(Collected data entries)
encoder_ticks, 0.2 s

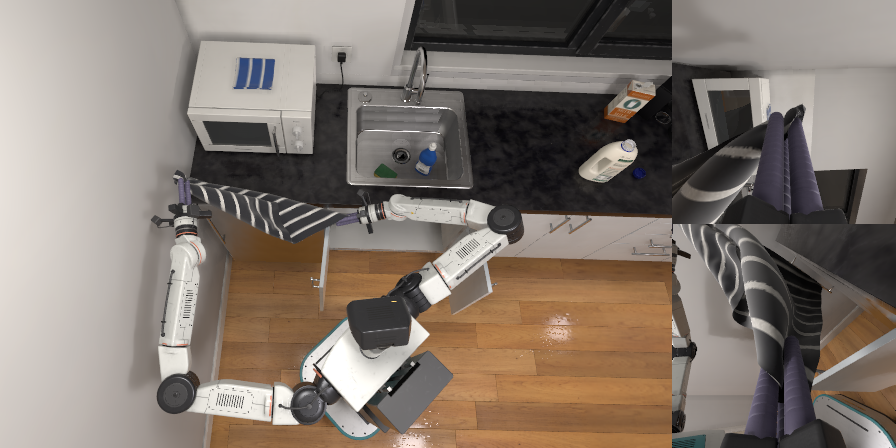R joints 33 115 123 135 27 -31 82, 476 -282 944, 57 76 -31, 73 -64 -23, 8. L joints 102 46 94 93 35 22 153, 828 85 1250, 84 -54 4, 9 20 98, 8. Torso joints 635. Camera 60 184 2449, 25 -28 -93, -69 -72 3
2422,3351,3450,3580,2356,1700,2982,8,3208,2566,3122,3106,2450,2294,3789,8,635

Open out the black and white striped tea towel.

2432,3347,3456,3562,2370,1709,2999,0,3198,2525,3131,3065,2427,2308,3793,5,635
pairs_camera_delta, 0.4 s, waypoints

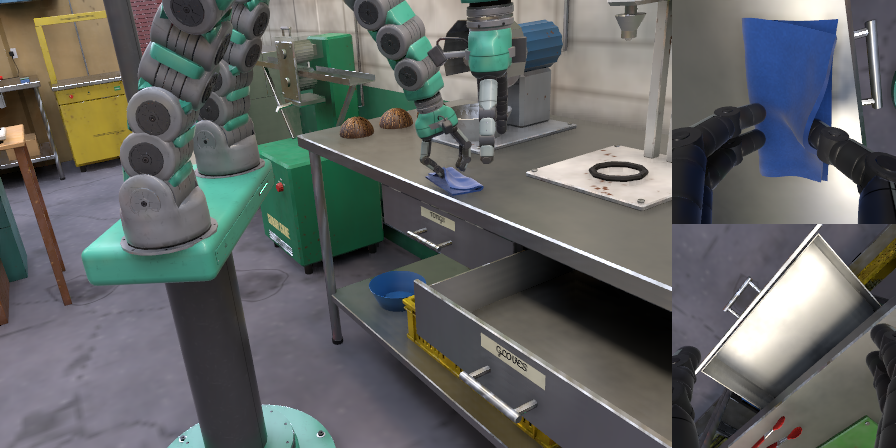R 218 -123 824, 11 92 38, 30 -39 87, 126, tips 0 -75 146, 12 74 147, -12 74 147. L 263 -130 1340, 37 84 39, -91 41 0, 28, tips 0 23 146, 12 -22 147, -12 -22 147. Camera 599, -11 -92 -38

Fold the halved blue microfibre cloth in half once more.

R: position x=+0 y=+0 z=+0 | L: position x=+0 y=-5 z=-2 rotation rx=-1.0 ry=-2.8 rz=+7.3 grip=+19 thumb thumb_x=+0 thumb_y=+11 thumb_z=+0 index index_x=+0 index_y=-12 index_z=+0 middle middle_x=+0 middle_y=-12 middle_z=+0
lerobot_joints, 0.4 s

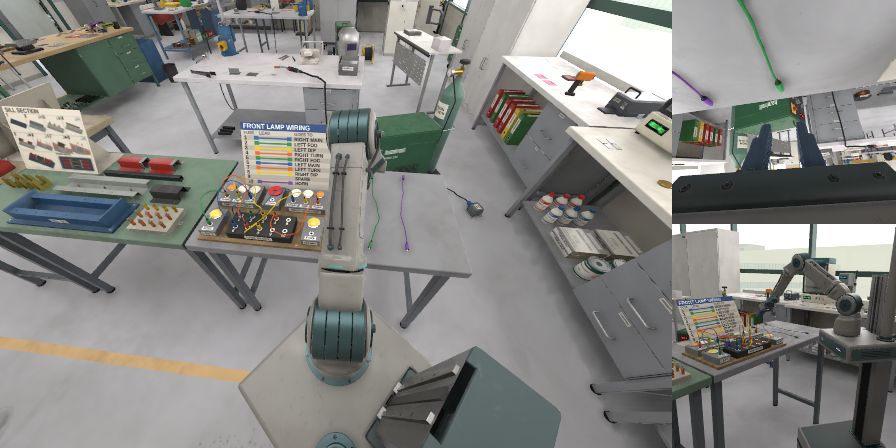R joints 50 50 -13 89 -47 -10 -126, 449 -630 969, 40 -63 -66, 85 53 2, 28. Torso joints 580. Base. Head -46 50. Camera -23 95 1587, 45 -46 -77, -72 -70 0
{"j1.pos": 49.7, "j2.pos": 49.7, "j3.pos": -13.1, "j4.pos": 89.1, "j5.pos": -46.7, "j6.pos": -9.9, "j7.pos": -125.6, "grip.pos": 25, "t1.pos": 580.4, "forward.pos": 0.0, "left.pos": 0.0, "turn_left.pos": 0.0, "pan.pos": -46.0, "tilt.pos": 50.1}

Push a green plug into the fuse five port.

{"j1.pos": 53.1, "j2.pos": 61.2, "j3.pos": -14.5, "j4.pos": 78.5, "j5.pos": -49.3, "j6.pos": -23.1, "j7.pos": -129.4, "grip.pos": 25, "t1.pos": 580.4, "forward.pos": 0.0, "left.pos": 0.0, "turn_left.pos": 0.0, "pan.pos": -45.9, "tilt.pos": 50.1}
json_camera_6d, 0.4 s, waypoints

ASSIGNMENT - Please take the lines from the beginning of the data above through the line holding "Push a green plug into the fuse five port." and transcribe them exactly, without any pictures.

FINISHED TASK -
encoder_ticks, 0.2 s

R joints 33 115 123 135 27 -31 82, 476 -282 944, 57 76 -31, 73 -64 -23, 8. L joints 102 46 94 93 35 22 153, 828 85 1250, 84 -54 4, 9 20 98, 8. Torso joints 635. Camera 60 184 2449, 25 -28 -93, -69 -72 3
2422,3351,3450,3580,2356,1700,2982,8,3208,2566,3122,3106,2450,2294,3789,8,635

Open out the black and white striped tea towel.

2432,3347,3456,3562,2370,1709,2999,0,3198,2525,3131,3065,2427,2308,3793,5,635
pairs_camera_delta, 0.4 s, waypoints

R 218 -123 824, 11 92 38, 30 -39 87, 126, tips 0 -75 146, 12 74 147, -12 74 147. L 263 -130 1340, 37 84 39, -91 41 0, 28, tips 0 23 146, 12 -22 147, -12 -22 147. Camera 599, -11 -92 -38

Fold the halved blue microfibre cloth in half once more.

R: position x=+0 y=+0 z=+0 | L: position x=+0 y=-5 z=-2 rotation rx=-1.0 ry=-2.8 rz=+7.3 grip=+19 thumb thumb_x=+0 thumb_y=+11 thumb_z=+0 index index_x=+0 index_y=-12 index_z=+0 middle middle_x=+0 middle_y=-12 middle_z=+0
lerobot_joints, 0.4 s

R joints 50 50 -13 89 -47 -10 -126, 449 -630 969, 40 -63 -66, 85 53 2, 28. Torso joints 580. Base. Head -46 50. Camera -23 95 1587, 45 -46 -77, -72 -70 0
{"j1.pos": 49.7, "j2.pos": 49.7, "j3.pos": -13.1, "j4.pos": 89.1, "j5.pos": -46.7, "j6.pos": -9.9, "j7.pos": -125.6, "grip.pos": 25, "t1.pos": 580.4, "forward.pos": 0.0, "left.pos": 0.0, "turn_left.pos": 0.0, "pan.pos": -46.0, "tilt.pos": 50.1}

Push a green plug into the fuse five port.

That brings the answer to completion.